While it has now been close to eight years since the UK voted to leave the European Union, the implications of Brexit continue to play out. Following the end of the Brexit transition period on 31 December 2020, the EU applied import controls on goods moving from the UK to the EU, including Ireland. The UK authorities did not apply their controls at the same time.

After a number of years of postponements, the UK is now introducing new import controls under the UK government’s Border Target Operating Model, which will apply to qualifying goods from the EU, including Ireland on 31 January. This is the first in a number of phases of the implementation of these controls, with further milestones arising in April 2024. The new processes will have important implications for Irish exporters to Great Britain, particularly agri-food exporters, which will have to be pre-notified and be accompanied, in some cases, by export health and phytosanitary certificates.

The economic impact of Brexit has been playing out more slowly than expected, due to the phased nature of changes in trading arrangements under the EU-UK Trade and Cooperation Agreement (TCA). This does not, however, mean that the ultimate impact will not be felt by Irish exporters, and the wider Irish economy. Research by my Department and the ESRI from 2019 suggests that, over the medium-term and long-term, the level of Irish GDP under the TCA is expected to be around 2-3 per cent lower, compared to a ‘no-Brexit’ scenario.
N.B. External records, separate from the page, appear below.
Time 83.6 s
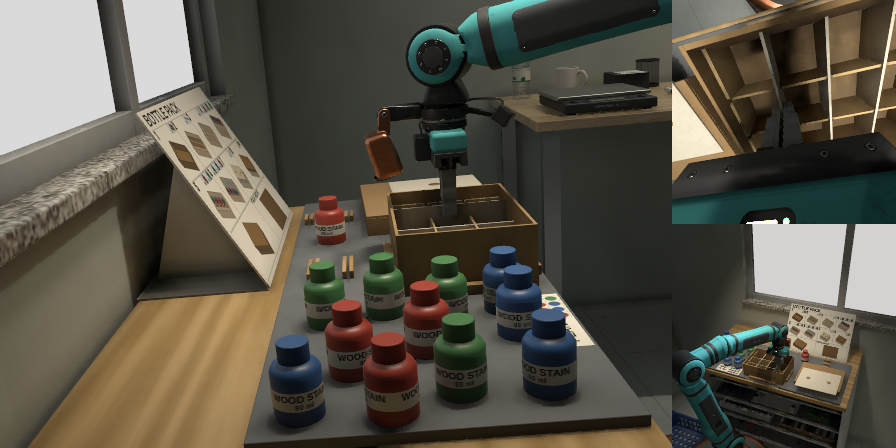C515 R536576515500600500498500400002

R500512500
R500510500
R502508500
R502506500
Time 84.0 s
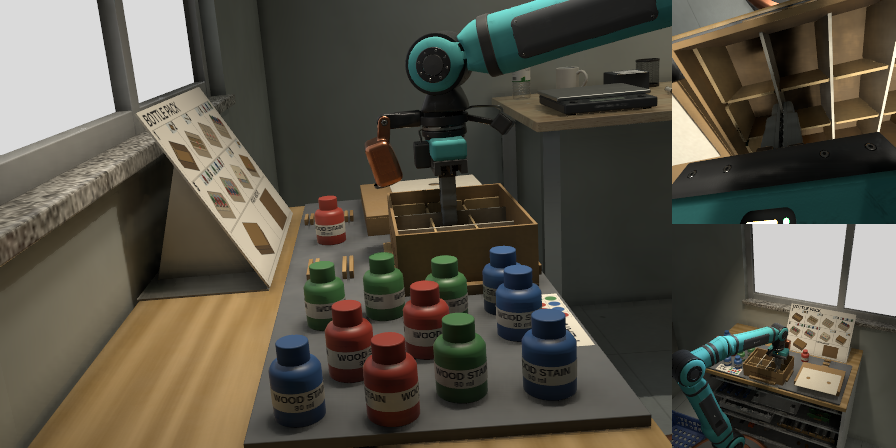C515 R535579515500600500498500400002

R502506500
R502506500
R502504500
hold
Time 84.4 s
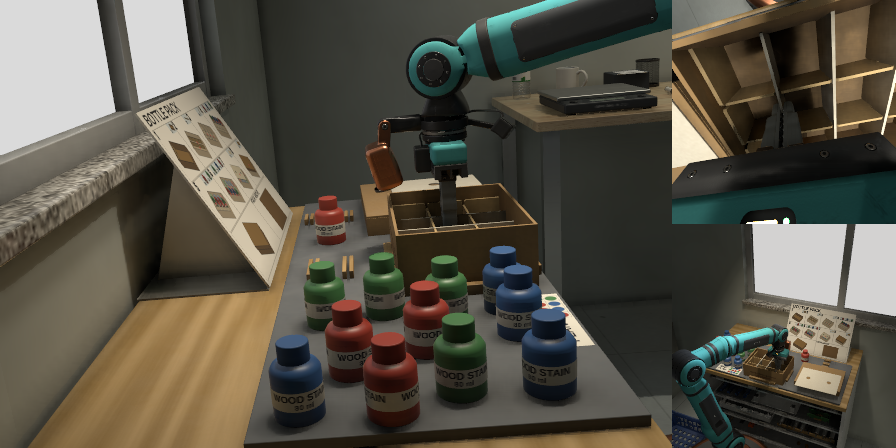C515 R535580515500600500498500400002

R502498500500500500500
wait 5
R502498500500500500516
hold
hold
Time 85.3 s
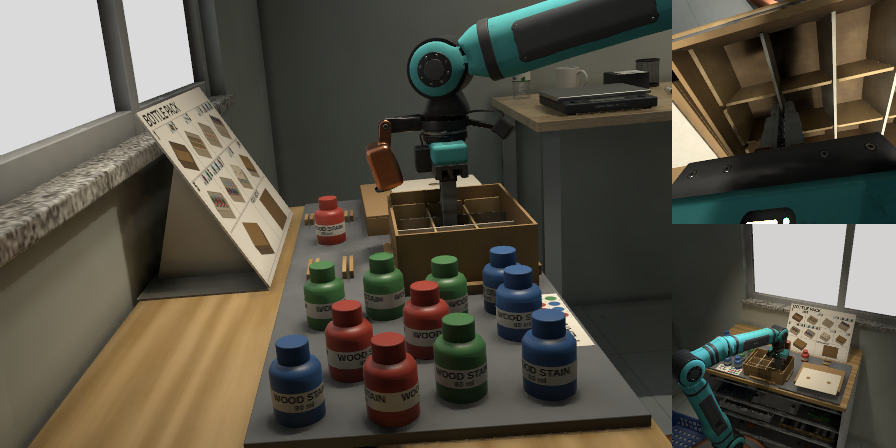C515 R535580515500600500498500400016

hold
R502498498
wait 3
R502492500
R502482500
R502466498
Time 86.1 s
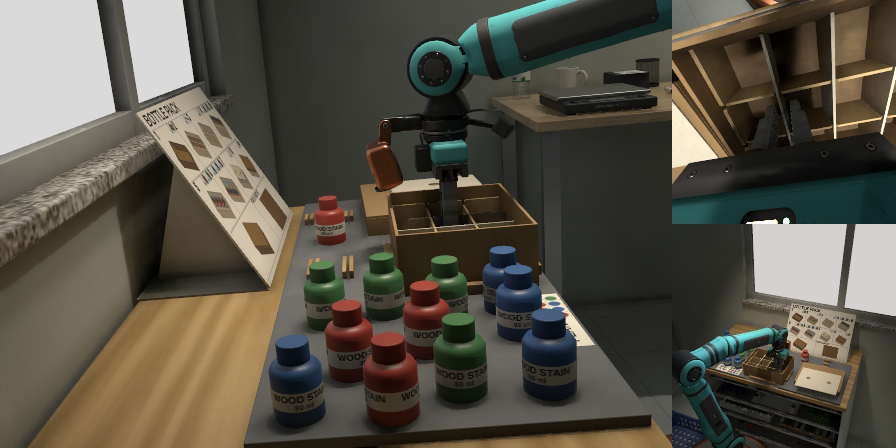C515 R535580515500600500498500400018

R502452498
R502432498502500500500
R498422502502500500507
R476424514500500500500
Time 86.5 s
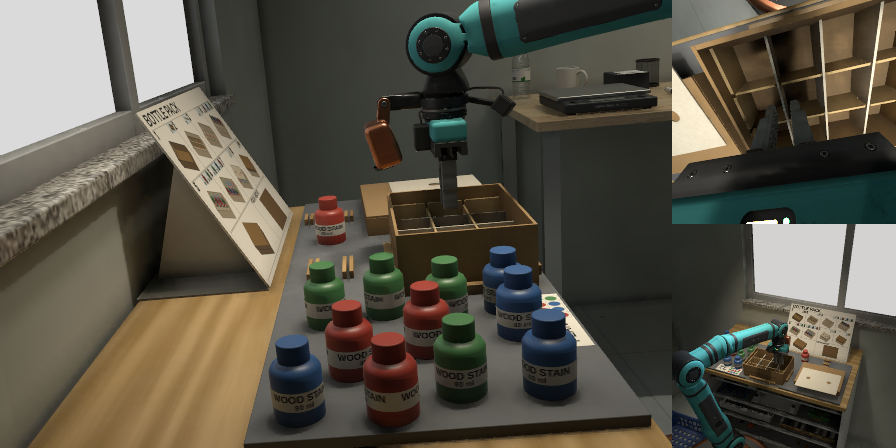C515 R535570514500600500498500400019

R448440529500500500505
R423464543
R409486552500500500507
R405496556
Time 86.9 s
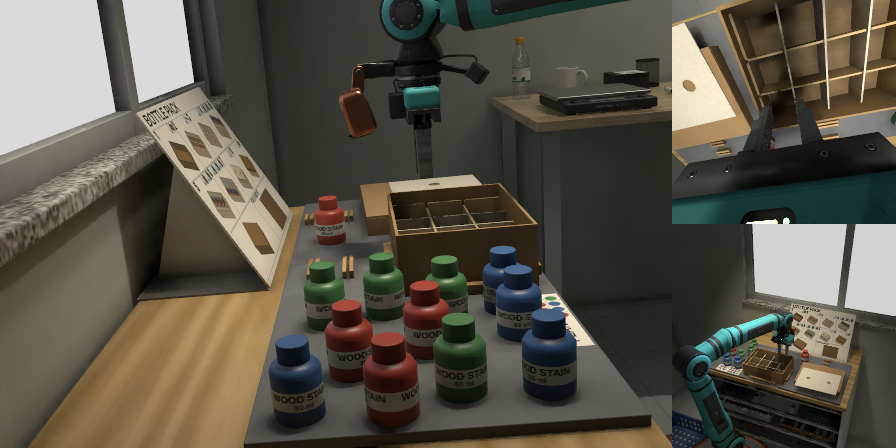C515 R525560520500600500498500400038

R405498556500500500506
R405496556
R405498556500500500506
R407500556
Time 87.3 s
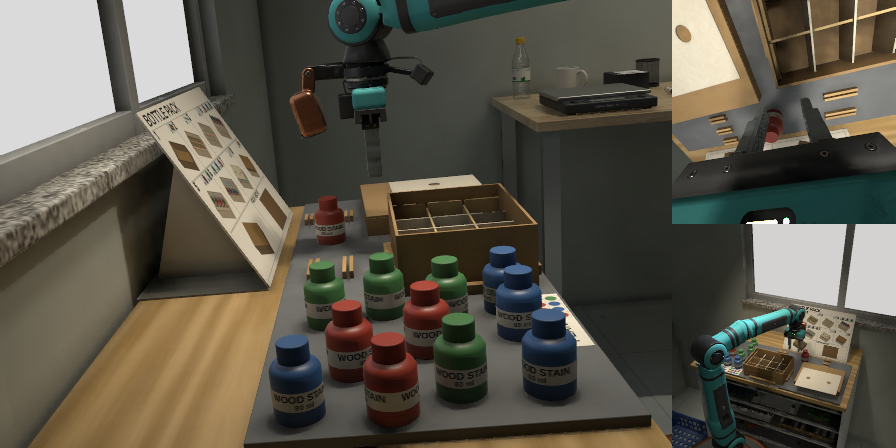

That being said, anticipated introductions of import controls on Irish goods entering the UK have not materialised in the intervening period, having been postponed on multiple occasions. This will have given many Irish exporters time to diversify their export portfolios, lessening the ultimate impact of non-tariff barriers. Indeed, between 2015 and 2022, the share of total food and beverage exports going to the UK has decreased from 43 to 35 per cent. In addition, departments and agencies have had extensive stakeholder engagement with affected Irish stakeholders, coupled with communications and advertising campaigns, to raise awareness of these changes. This has been informed by extensive engagement with the UK authorities, to better understand and prepare for the changes.

We cannot ignore, however, that the administrative burden associated with the new import controls on many SMEs will be significant. Government departments will continue to engage with those impacted by these checks and any other relevant stakeholders to minimise associated costs, while my department will continue to monitor the economic fallout.